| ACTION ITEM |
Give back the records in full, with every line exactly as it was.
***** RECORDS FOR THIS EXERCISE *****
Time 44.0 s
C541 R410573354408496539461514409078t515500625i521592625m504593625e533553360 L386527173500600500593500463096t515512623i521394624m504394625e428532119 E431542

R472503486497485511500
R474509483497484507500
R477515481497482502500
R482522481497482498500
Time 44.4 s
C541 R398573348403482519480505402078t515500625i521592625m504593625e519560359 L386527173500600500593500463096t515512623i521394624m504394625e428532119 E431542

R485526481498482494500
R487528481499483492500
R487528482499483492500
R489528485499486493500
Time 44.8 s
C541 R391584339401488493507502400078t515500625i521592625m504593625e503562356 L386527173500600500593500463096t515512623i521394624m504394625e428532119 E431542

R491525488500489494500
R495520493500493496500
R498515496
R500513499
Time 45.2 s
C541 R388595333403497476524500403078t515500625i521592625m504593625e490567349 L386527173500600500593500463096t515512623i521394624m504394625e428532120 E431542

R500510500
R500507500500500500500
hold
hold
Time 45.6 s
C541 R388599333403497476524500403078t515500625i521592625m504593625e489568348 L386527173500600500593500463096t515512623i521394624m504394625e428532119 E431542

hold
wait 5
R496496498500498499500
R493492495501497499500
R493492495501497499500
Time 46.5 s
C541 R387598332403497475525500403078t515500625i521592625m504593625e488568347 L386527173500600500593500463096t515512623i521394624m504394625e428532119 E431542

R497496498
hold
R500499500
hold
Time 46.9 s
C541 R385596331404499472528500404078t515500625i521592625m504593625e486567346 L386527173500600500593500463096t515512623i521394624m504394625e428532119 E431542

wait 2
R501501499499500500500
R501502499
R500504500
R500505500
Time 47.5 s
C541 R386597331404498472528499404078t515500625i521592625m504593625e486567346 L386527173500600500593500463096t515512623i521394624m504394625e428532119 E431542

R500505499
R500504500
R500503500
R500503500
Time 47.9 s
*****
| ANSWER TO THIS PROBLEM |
Time 44.0 s
C541 R410573354408496539461514409078t515500625i521592625m504593625e533553360 L386527173500600500593500463096t515512623i521394624m504394625e428532119 E431542

R472503486497485511500
R474509483497484507500
R477515481497482502500
R482522481497482498500
Time 44.4 s
C541 R398573348403482519480505402078t515500625i521592625m504593625e519560359 L386527173500600500593500463096t515512623i521394624m504394625e428532119 E431542

R485526481498482494500
R487528481499483492500
R487528482499483492500
R489528485499486493500
Time 44.8 s
C541 R391584339401488493507502400078t515500625i521592625m504593625e503562356 L386527173500600500593500463096t515512623i521394624m504394625e428532119 E431542

R491525488500489494500
R495520493500493496500
R498515496
R500513499
Time 45.2 s
C541 R388595333403497476524500403078t515500625i521592625m504593625e490567349 L386527173500600500593500463096t515512623i521394624m504394625e428532120 E431542

R500510500
R500507500500500500500
hold
hold
Time 45.6 s
C541 R388599333403497476524500403078t515500625i521592625m504593625e489568348 L386527173500600500593500463096t515512623i521394624m504394625e428532119 E431542

hold
wait 5
R496496498500498499500
R493492495501497499500
R493492495501497499500
Time 46.5 s
C541 R387598332403497475525500403078t515500625i521592625m504593625e488568347 L386527173500600500593500463096t515512623i521394624m504394625e428532119 E431542

R497496498
hold
R500499500
hold
Time 46.9 s
C541 R385596331404499472528500404078t515500625i521592625m504593625e486567346 L386527173500600500593500463096t515512623i521394624m504394625e428532119 E431542

wait 2
R501501499499500500500
R501502499
R500504500
R500505500
Time 47.5 s
C541 R386597331404498472528499404078t515500625i521592625m504593625e486567346 L386527173500600500593500463096t515512623i521394624m504394625e428532119 E431542

R500505499
R500504500
R500503500
R500503500
Time 47.9 s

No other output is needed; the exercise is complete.